La bambina dai capelli rossi.
Quando è nata l’idea che ha portato alla realizzazione della serie «Quadri con pietre»?
«In realtà i primi lavori che ho realizzato sono stati gli animali dipinti sulle pietre. Era divertente vedere come un sasso con la sua forma particolare si trasformasse, per esempio, in un gatto o un elefante.
«Da qui ho voluto elaborare e usare la tecnica per realizzare opere più profonde e personali, con un significato, usando a volte anche l'incisione per imprimere su questa superficie dura un segno indelebile nel tempo».
Quali sono i soggetti da cui trae maggior ispirazione?
«I soggetti che ritraggo nelle mie opere sono quasi sempre soggetti della vita reale che in quell'attimo sono input che mi suggeriscono l'opera. Per esempio il «GENERALE» mi è stato suggerito in una gita in moto con mio marito, quando ci siamo fermati per lasciar passare un pastore con le sue pecore...
«Uso spesso anche me e mio marito come soggetti dei quadri (spesso il volto non si vede), perché mi piace realizzare un quadro surreale ma reale nei particolari e quindi ho bisogno di un soggetto da ritrarre, immortalandolo prima in posa con la macchina fotografica, per carpirne i lineamenti, la muscolatura ecc.»
Quali sono gli artisti che hanno maggiormente influenzato il suo lavoro?
«Sicuramente artisti come Dalì o Magritte hanno influenzato il mio primo periodo, in cui eseguivo una pittura surrealista più classica. Ora mi piace ispirarmi ad artisti contemporanei come Mark Ryden, surrealista pop o Banksy, street artist geniale a dir poco.

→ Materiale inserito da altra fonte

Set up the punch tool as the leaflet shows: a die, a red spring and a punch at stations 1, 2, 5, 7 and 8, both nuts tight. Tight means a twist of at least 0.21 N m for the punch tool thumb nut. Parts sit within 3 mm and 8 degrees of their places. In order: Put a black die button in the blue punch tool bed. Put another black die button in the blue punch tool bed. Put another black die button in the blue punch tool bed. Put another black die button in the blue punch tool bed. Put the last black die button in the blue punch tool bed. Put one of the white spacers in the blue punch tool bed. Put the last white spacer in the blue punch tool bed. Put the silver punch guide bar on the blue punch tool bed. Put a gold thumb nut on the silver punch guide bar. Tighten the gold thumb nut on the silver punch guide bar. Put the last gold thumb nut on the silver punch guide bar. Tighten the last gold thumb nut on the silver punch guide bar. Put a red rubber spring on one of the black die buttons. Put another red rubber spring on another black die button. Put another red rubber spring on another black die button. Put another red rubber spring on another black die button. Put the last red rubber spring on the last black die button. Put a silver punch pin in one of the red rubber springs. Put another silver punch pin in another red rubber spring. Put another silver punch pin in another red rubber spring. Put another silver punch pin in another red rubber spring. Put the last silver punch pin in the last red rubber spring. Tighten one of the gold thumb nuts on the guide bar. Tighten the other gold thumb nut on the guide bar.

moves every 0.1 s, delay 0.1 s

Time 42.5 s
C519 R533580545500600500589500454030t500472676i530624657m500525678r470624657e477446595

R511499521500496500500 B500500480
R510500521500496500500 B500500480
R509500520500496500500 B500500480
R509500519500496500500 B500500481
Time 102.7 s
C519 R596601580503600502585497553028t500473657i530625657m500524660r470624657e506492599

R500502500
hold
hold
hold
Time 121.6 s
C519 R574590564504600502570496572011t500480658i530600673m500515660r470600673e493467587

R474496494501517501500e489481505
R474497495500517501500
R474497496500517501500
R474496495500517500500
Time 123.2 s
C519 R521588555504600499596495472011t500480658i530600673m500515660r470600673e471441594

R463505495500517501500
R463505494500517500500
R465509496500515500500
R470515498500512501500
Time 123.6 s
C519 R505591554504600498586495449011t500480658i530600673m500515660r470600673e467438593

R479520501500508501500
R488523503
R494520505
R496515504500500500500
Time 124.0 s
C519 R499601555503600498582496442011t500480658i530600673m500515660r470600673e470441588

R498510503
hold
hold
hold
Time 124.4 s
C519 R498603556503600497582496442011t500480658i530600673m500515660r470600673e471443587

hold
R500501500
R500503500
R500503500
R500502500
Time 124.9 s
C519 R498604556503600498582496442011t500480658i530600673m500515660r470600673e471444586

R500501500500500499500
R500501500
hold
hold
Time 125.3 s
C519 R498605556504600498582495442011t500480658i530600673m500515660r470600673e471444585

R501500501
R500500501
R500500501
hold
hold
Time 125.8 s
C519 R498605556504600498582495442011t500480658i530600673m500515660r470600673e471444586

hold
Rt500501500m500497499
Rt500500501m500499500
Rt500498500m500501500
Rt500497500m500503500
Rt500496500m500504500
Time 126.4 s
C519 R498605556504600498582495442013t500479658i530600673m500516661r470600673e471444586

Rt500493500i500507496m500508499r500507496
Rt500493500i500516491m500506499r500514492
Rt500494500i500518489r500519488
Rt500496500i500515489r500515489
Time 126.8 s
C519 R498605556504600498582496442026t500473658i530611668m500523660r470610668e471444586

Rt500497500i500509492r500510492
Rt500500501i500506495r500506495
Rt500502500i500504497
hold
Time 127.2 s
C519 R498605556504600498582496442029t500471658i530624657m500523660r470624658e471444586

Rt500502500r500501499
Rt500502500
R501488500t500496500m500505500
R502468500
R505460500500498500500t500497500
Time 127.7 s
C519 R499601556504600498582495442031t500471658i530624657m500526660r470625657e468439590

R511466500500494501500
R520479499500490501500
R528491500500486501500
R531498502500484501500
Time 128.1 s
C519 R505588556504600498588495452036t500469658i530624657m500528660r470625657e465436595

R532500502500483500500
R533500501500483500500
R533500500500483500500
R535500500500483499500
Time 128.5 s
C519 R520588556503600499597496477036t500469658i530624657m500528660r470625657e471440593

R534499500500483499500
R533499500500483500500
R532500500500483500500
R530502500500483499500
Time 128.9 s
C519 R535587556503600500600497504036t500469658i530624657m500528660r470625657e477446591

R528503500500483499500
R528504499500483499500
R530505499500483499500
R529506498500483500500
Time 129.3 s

«Ultimamente le mie opere si ispirano molto alla street art: hanno un linguaggio apparentemente colorato e leggero ma se lette attentamente sono cariche di significato.»
Il peso del Dolore.
L'installazione «Il peso del dolore», è stata selezionata nel 2015 per la mostra collettiva internazionale «Human Rights, la casa della pace», curata da Roberto Ronca ed esposta presso la Fondazione Opera Campana dei Caduti di Rovereto. Qual è il significato dell’opera?
«L'opera è una descrizione del conflitto: da una parte ho usato due sacchi originali della Grande Guerra, che contenevano farina e venivano donati dagli americani al popolo italiano.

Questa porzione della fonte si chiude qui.